Jakarta, Mediaperkebunan.id
Prosedur Peremajaan Sawit Rakyat (PSR) tidak hanya harus disosialisasikan ke petani, perusahaan dan pemda (dinas yang membawahi perkebunan), tetapi juga aparat hukum yaitu Kepolisian dan Kejaksaan. “Saat ini banyak petani yang sudah menerima transfer dana dari BPDPKS dalam escrow account tetapi belum melaksanakan aktivitas di datangi aparat Kepolisian. Mereka jadi takut untuk melakukan aktivitas. Selain itu petani lain yang belum melakukan peremajaan ikut-ikutan takut dan tidak mau mengajukan dana PSR,” kata Ketua Dewan Pembina POPSI (Persatuan Organisasi Petani Sawit Indonesia), Gamal Nasir.
Selain itu juga ada Koperasi yang didatangi polisi karena sudah melakukan pencairan dana dalam escrow account (rekening penampung) dan melakukan aktivitas tanpa ada tanda tangan kepala dinas perkebunan. Padahal dalam regulasi memang tidak dibutuhkan. Dana cair berdasarkan kesepakatan koperasi, perbankan dan mitra.

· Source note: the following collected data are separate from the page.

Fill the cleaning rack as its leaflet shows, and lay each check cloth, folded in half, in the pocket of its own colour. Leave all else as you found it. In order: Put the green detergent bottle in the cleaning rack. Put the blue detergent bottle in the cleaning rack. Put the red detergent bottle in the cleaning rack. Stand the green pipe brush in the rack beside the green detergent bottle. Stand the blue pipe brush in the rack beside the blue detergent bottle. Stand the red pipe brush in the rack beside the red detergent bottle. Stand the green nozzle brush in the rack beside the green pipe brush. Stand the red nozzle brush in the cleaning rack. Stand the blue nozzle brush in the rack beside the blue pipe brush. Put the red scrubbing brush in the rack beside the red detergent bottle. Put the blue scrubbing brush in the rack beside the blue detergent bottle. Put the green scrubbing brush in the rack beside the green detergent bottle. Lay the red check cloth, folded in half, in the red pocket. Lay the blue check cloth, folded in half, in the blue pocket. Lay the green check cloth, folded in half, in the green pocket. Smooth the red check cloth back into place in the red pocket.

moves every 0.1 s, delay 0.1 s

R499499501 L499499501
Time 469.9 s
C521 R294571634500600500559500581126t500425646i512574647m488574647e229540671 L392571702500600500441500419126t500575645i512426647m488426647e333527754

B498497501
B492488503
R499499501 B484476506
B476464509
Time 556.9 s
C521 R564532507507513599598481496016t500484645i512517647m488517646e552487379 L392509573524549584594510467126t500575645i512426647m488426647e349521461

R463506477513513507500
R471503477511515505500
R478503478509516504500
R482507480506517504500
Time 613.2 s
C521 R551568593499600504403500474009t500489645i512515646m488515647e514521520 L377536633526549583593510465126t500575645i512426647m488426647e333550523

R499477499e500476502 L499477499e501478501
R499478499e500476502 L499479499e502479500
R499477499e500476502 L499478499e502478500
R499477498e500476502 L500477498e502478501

“Masih banyak kebingungan di daerah terkait prosedur dan regulasi dana hibah PSR ini. Aparat hukum banyak menganggap ini dana APBN sehingga mereka sangat proaktif melakukan pengawasan. Pengawasan yang berlebihan membuat petani takut dan ini kalau dibiarkan bisa menghambat target PSR ,” katanya lagi.
Karena itu Gamal minta supaya Menko Perekonomian mengumpulkan instansi hukum untuk mensosialisasikan masalah ini. Prosedur dan regulasi PSR harus jelas bagi aparat hukum. Bukan hanya instansi pusat saja tetapi di daerah-daerah sentra sawit yang banyak mendapat dana PSR.
“Biarkan petani tenang melakukan PSR. Dana hibah ini merupakan dana pungutan sawit untuk sawit. Dana yang sudah dikucurkan pada petani harus digunakan untuk membangun kebun. Membangun kebun perlu waktu, jadi jangan sebentar-sebentar didatangi polisi,” katanya.
Hal lain yang harus dilakukan untuk suksesnya PSR adalah monev berjenjang mulai dari kabupaten sampai pusat. Dana hibah ini di daerah dianggap bisnis baru sehingga banyak pihak yang ingin mencicipi. Banyak kontraktor land clearing dan penangkar benih dadakan yang muncul. Mereka tidak punya rekam jejak karena baru berdiri tetapi ditunjuk sebagai kontraktor dan penyedia bibit siap salur.
“Land clearing dan pembibitan merupakan masalah teknis yang sangat penting. Kegagalan dalam proses ini bisa membuat target peningkatan produktivitas tidak tercapai. Pemerintah perlu membuat kriteria yang jelas secara teknis kontraktor dan penangkar yang bisa ikut PSR,” katanya.